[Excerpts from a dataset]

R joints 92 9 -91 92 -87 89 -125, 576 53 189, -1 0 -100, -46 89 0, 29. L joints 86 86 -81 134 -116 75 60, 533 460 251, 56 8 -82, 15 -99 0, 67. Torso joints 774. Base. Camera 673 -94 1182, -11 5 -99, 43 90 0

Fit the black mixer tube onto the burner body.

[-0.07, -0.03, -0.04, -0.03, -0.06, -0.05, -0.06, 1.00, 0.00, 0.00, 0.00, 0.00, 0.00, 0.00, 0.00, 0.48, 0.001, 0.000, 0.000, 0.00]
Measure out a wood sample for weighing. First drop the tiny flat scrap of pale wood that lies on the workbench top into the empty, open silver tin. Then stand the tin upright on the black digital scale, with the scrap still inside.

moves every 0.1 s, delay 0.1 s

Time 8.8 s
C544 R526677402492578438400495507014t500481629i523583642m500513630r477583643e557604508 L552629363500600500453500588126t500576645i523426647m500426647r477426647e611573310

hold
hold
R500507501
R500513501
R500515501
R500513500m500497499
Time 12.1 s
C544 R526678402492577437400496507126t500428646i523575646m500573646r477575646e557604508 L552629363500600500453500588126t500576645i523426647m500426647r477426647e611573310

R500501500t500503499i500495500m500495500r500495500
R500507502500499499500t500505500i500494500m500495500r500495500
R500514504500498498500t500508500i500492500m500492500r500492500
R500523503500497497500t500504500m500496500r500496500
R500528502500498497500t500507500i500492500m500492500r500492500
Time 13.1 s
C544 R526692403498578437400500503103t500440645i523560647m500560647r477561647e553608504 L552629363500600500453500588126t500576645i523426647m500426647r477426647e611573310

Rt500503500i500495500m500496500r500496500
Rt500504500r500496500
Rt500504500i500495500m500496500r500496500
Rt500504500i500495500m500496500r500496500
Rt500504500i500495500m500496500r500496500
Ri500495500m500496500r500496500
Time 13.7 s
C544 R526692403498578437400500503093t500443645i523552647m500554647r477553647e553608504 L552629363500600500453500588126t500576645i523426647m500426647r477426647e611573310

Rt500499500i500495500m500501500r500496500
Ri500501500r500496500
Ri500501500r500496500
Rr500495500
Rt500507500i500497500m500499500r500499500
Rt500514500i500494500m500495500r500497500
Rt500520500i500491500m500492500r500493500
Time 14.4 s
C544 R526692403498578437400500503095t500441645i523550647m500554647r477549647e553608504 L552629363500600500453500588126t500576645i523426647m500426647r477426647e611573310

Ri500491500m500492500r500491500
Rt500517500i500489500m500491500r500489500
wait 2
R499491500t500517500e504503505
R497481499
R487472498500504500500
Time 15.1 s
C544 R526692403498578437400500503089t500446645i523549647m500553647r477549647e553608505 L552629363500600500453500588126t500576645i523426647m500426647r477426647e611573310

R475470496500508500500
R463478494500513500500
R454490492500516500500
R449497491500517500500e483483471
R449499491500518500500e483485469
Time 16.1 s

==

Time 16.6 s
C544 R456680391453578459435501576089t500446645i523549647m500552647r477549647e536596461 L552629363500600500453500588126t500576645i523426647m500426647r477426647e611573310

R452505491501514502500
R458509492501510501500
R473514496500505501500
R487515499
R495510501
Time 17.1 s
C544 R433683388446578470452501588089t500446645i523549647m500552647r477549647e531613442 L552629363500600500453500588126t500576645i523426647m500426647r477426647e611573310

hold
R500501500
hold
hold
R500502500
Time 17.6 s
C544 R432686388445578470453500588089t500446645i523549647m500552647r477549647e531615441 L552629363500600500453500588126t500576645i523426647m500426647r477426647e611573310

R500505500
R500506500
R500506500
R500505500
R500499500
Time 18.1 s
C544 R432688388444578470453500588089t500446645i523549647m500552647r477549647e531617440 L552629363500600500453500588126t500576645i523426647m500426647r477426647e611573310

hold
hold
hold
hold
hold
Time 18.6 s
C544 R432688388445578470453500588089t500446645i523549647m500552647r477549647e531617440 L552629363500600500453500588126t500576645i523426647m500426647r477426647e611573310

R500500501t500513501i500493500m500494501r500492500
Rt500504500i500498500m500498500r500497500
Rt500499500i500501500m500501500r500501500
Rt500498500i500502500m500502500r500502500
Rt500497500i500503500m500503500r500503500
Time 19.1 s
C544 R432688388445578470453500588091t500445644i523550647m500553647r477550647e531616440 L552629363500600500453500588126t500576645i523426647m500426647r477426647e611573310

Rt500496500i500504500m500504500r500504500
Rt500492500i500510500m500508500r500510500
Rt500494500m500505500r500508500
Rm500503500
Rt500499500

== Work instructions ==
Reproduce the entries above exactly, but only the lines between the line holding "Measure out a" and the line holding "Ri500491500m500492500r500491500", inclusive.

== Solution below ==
Measure out a wood sample for weighing. First drop the tiny flat scrap of pale wood that lies on the workbench top into the empty, open silver tin. Then stand the tin upright on the black digital scale, with the scrap still inside.

moves every 0.1 s, delay 0.1 s

Time 8.8 s
C544 R526677402492578438400495507014t500481629i523583642m500513630r477583643e557604508 L552629363500600500453500588126t500576645i523426647m500426647r477426647e611573310

hold
hold
R500507501
R500513501
R500515501
R500513500m500497499
Time 12.1 s
C544 R526678402492577437400496507126t500428646i523575646m500573646r477575646e557604508 L552629363500600500453500588126t500576645i523426647m500426647r477426647e611573310

R500501500t500503499i500495500m500495500r500495500
R500507502500499499500t500505500i500494500m500495500r500495500
R500514504500498498500t500508500i500492500m500492500r500492500
R500523503500497497500t500504500m500496500r500496500
R500528502500498497500t500507500i500492500m500492500r500492500
Time 13.1 s
C544 R526692403498578437400500503103t500440645i523560647m500560647r477561647e553608504 L552629363500600500453500588126t500576645i523426647m500426647r477426647e611573310

Rt500503500i500495500m500496500r500496500
Rt500504500r500496500
Rt500504500i500495500m500496500r500496500
Rt500504500i500495500m500496500r500496500
Rt500504500i500495500m500496500r500496500
Ri500495500m500496500r500496500
Time 13.7 s
C544 R526692403498578437400500503093t500443645i523552647m500554647r477553647e553608504 L552629363500600500453500588126t500576645i523426647m500426647r477426647e611573310

Rt500499500i500495500m500501500r500496500
Ri500501500r500496500
Ri500501500r500496500
Rr500495500
Rt500507500i500497500m500499500r500499500
Rt500514500i500494500m500495500r500497500
Rt500520500i500491500m500492500r500493500
Time 14.4 s
C544 R526692403498578437400500503095t500441645i523550647m500554647r477549647e553608504 L552629363500600500453500588126t500576645i523426647m500426647r477426647e611573310

Ri500491500m500492500r500491500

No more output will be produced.